EC approves Bristol-Myers Squibb’s Sprycel (dasatinib) in combination with chemotherapy for treatment of paediatric patients with newly-diagnosed Philadelphia chromosome-positive acute lymphoblastic leukemia.
Bristol-Myers Squibb Company has announced that the European Commission (EC) has approved Sprycel (dasatinib) in combination with chemotherapy for the treatment of paediatric patients with newly-diagnosed Philadelphia chromosome-positive (Ph+) acute lymphoblastic leukemia (ALL). This is the second paediatric leukemia indication for Sprycel in Europe. The approval includes both the tablet form of Sprycel and, in a first for paediatric patients with ALL in Europe, the powder for oral suspension (PFOS) formulation of Sprycel.
It says that the approval is based on data from CA180-372 (NCT01460160), a Phase 2 trial which evaluated the addition of Sprycel to a chemotherapy regimen modelled on a Berlin-Frankfurt-Munster high-risk backbone in paediatric patients with newly-diagnosed Ph+ ALL. Results from the CA180-372 trial presented at the 2017 American Society of Hematology Annual Meeting showed that at three years, the combination of Sprycel and chemotherapy demonstrated an event-free survival (EFS) rate, the study’s primary endpoint, of 65.5% (95% CI: 57.7 to 73.7), and an overall survival (OS) rate of 91.5% (95% CI: 84.2 to 95.5).

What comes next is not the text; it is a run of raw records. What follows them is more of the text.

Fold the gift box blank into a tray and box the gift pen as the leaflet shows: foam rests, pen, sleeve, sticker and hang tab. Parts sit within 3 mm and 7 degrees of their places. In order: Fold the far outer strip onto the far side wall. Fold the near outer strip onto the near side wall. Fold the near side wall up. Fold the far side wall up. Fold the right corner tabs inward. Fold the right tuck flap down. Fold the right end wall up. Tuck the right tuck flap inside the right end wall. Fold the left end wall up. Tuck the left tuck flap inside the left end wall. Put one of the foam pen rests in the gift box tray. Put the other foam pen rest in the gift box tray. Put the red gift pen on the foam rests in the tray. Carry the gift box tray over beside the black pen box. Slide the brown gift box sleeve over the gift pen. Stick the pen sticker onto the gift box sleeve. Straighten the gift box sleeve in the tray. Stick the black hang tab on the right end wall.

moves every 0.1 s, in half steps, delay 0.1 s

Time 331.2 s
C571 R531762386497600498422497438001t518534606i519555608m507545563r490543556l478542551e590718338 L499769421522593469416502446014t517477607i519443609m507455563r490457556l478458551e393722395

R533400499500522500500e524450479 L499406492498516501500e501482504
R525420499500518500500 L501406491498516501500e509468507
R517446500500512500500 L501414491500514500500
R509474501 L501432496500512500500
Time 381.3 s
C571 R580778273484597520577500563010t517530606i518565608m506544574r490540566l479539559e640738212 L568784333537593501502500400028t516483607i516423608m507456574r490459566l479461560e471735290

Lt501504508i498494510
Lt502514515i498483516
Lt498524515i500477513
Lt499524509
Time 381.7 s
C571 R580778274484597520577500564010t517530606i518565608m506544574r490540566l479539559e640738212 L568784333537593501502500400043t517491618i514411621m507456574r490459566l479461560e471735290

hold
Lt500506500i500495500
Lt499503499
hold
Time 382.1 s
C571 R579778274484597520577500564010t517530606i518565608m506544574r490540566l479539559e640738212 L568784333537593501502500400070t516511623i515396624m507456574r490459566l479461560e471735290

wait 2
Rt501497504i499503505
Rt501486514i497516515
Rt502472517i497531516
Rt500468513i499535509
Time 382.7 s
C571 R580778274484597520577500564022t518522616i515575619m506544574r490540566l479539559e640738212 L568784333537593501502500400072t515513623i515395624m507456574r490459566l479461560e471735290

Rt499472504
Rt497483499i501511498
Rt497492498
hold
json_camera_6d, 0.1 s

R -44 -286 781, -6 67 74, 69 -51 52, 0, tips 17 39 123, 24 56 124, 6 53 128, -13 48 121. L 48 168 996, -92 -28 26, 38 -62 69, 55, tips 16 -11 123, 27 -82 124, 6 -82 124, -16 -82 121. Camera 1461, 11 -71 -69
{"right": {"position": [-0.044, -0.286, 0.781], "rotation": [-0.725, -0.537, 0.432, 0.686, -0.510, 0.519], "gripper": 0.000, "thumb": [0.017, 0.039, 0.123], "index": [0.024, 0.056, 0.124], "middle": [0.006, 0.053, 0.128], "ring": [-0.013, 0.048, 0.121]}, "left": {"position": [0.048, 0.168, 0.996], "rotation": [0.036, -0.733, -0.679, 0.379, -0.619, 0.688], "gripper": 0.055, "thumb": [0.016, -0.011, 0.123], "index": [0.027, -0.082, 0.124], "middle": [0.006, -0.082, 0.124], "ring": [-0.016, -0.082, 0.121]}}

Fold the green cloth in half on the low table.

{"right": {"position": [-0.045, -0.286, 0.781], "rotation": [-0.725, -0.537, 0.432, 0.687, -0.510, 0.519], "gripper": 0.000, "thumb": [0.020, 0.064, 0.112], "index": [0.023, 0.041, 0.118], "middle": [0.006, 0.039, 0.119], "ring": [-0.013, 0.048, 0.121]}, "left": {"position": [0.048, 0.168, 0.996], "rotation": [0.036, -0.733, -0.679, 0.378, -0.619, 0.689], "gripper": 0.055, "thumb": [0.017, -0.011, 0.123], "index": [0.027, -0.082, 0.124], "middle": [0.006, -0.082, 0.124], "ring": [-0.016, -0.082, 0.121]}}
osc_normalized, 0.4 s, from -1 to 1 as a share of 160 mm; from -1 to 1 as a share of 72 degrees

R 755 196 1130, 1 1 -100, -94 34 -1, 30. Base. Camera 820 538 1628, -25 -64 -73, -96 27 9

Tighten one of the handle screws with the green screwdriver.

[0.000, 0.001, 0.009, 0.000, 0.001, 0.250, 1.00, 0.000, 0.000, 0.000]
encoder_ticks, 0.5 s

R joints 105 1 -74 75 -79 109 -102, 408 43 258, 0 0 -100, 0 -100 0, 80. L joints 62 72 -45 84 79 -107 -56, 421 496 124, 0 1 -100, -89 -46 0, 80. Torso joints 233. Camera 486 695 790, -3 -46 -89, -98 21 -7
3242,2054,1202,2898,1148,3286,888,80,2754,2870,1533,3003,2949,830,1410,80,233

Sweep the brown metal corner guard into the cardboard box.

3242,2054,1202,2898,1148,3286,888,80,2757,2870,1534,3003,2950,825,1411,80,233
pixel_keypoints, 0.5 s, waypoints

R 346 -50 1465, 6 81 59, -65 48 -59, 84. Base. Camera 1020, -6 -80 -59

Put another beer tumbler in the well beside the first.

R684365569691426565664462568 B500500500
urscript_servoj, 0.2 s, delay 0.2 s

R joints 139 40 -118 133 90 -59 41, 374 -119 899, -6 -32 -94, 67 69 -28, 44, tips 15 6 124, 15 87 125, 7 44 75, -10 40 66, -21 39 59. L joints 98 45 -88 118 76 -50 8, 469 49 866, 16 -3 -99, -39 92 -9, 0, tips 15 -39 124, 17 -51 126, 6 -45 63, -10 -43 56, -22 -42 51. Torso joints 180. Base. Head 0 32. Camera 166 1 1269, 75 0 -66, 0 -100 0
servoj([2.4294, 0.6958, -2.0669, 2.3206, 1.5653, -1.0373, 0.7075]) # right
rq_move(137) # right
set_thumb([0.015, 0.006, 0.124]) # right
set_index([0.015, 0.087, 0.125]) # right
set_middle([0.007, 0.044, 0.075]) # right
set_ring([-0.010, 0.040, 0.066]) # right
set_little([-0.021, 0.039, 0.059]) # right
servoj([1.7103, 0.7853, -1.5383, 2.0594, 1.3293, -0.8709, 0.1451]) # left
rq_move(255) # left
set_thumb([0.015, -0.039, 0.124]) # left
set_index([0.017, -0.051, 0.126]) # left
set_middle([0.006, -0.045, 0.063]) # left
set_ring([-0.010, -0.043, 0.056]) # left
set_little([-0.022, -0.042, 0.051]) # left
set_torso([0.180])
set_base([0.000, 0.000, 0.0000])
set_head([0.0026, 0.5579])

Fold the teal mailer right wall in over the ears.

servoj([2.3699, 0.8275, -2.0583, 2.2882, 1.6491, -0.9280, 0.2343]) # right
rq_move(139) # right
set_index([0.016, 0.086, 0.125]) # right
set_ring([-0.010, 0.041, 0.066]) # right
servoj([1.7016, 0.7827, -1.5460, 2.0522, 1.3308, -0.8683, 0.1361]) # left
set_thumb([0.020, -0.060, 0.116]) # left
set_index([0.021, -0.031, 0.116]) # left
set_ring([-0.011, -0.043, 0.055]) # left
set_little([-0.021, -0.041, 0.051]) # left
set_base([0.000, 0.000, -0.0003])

BMS state that the safety profile of Sprycel administered in combination with chemotherapy in paediatric patients with Ph+ ALL in the CA180-372 trial was consistent with the known safety profile of Sprycel in adults with Ph+ ALL and the known safety profile of the chemotherapy regimen. Primary toxicities of any causality included haematological toxicity such as grade 3 or 4 febrile neutropenia (75.5%), sepsis (23.6%) and bacteremia (24.5%). Non-haematologic, non-infectious grade 3 or 4 adverse events (AEs) attributed to Sprycel and reported in more than 10% of patients were limited to elevated alanine aminotransferase (21.7%) and aspartate transaminase (10.4%). Other grade 3 or 4 AEs attributed to Sprycel were pleural effusion (3.8%), oedema (2.8%), haemorrhage (5.7%) and cardiac failure (0.8%). No events of pulmonary hypertension or pulmonary arterial hypertension were reported.
It adds that patients treated in the study (n=106), all aged younger than 18 years, received Sprycel at a daily dose of 60 mg/m2 on a continuous dosing regimen for up to 24 months, in combination with chemotherapy. Seventy-seven percent of patients (N=82) received Sprycel tablets exclusively, and 23% of patients (N=24) received Sprycel PFOS at least once.
“We are proud that the approval by the European Commission brings children with Ph+ acute lymphoblastic leukemia a new treatment option, including a powder formulation developed as part of our commitment to addressing the unique needs of children with cancer,” said Fouad Namouni, M.D., Head, Oncology Development, Bristol-Myers Squibb.